There’s a lot of numbers and letters at the top of the telegram that don’t make any sense. Finally I get to the words of the main message and piece them out. “Holy,” I say when I read it. “Holy” is what I say when I’m really astounded. “What is it?” says Mrs. Piscopo. You can’t blame her for being interested, all she does all day is watch television, make soup, and knit sweaters for her grandchildren, who have yellow skin and live on the other side of the world. “It says here I just won two million dollars in a sweepstakes. See, there’s my name and there’s the two million. Can you believe that?” I count the zeros again to make sure. “Don’t believe it,” says Mrs. Piscopo. “The same thing happened to my brother-in-law. It’s just one of those advertisements to get you to buy real estate in a swamp.” “With two million dollars, I could buy all the swamp I wanted,”

I say. “Read the fine print,” says Mrs. Piscopo, annoyed with me. “You’ll see there’s a catch somewhere, there always is. People don’t give you money for no reason, Marty.” I’m afraid she’s right about that, because no one ever gave me money for no reason and I don’t expect them to, but the telegram doesn’t have any fine print that I can see, not even on the back, it just says I have to call an 800 number and go to some seminar thing at a Holiday Inn. I’m glad I didn’t show a lot of excitement, because if I had, Mrs. Piscopo would be laughing at me now, and it’s been a hard day. There’s something heartless about her laugh, and it makes her look like a turtle too. I had a dream once about her: she was a turtle in a bowl, laughing.

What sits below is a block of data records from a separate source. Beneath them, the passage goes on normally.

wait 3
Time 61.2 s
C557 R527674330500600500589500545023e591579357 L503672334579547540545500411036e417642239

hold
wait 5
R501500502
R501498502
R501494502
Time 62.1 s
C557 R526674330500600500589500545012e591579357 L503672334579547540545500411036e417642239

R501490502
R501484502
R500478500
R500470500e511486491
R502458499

I put the telegram in my pocket and start to go, but she tells me I have to clean the leaves out of the gutter on the front of the house because when it rained two days ago, she saw the water pouring again from the middle of the roof. I know better than to say, “Come on, can’t I do it tomorrow, Mrs. Piscopo? I’m beat.” I go get the ladder even though I’m beat and my head hurts. If I don’t help every time she says, and first thing, she’ll up the rent on me again, she’s like that, and if she ups the rent again, that’ll start cutting into my beer money, which I don’t want to happen. I remember how rough it was at the Andersons’. I once went for three months there, I kid you not, without a beer because I had to budget. What a long winter that was. I marked off the days like I was in prison. I was so thirsty for a beer, a beer was all I could think about, an ice-cold Michelob. Michelob’s my favorite. Beer gives you a gut, I know, but I say, so what, I don’t have to worry about my waistline. It’s not like I’m going to get into a bathing suit and go to the beach. It’s not like I’m going to a ball.

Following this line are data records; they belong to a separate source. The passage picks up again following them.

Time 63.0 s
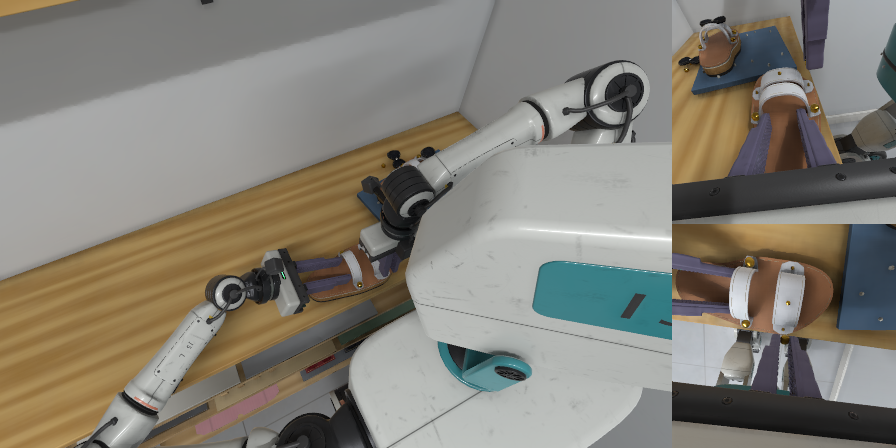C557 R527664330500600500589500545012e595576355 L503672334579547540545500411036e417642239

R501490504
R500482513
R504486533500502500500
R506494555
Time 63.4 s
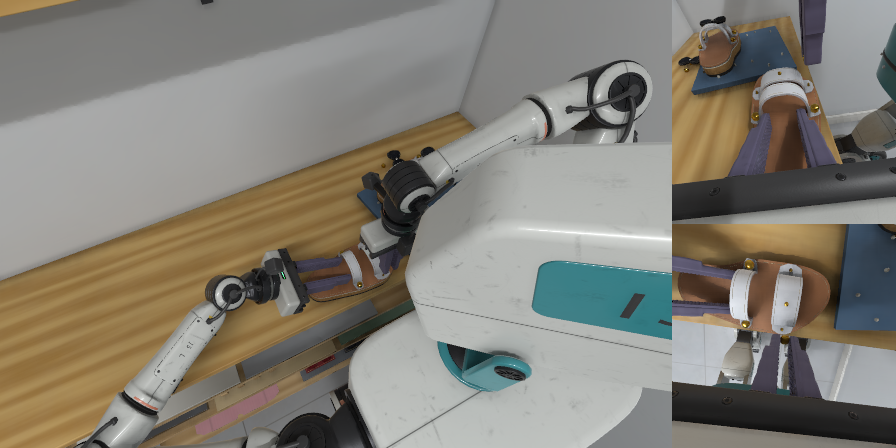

So, even though it’s getting dark, I climb up with a bucket and spend twenty minutes clearing wet leaves out of the front gutter. Some of them are half rotten, black and slimy. If Mrs. Piscopo got one of those mesh shields installed that kept out the leaves—you can buy them in aluminum or plastic—I wouldn’t have to do this at all, but she won’t pay a cent for anything more than she absolutely has to, like a lot of old people.

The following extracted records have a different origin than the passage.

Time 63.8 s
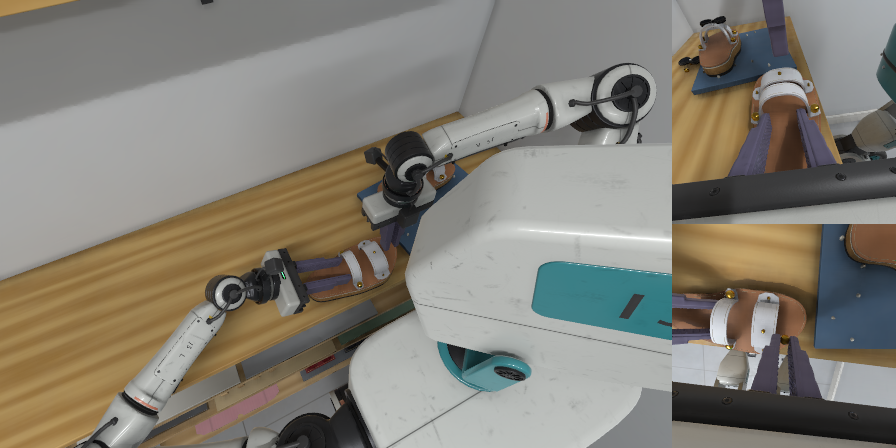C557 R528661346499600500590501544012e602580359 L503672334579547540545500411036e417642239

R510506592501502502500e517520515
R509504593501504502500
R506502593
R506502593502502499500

After supper I go to the bar to tell Joe about the alien being more like peas than spinach. I’m looking forward to that. I also bring along my telegram, so he can explain to me what the catch is in the two million dollars. Wading River has other bars—there’s an Irish bar on North Country Road just before you get to the state park, there’s Jerry’s at the bottom of the hill between the music store and the laundry, and there’s that fancy new one on 25A for rich fags—but I only go to this one. When you go to the same bar, you get to know all the people and all their jokes. I guess bars are like churches in that way. If you stay where everybody knows you, nobody gives you a hard time. Or almost nobody—I groan when I walk in, because, speaking of giving hard times, Dave is there, but I guess I should have expected it: this hasn’t been a great day. Dave sees me and says, “Hey, everybody, it’s Dog Man.” “How you doing, Dave?” I say and take my usual seat at the end near the ice machine. Dave is my only real enemy. I’ve never done anything to him, but that’s the way some people are, they can’t stand the sight of you and there’s nothing you can do about it. But I’ve learned this: If you don’t show how much you mind, people like Dave get off your case after a while. They get bored with it.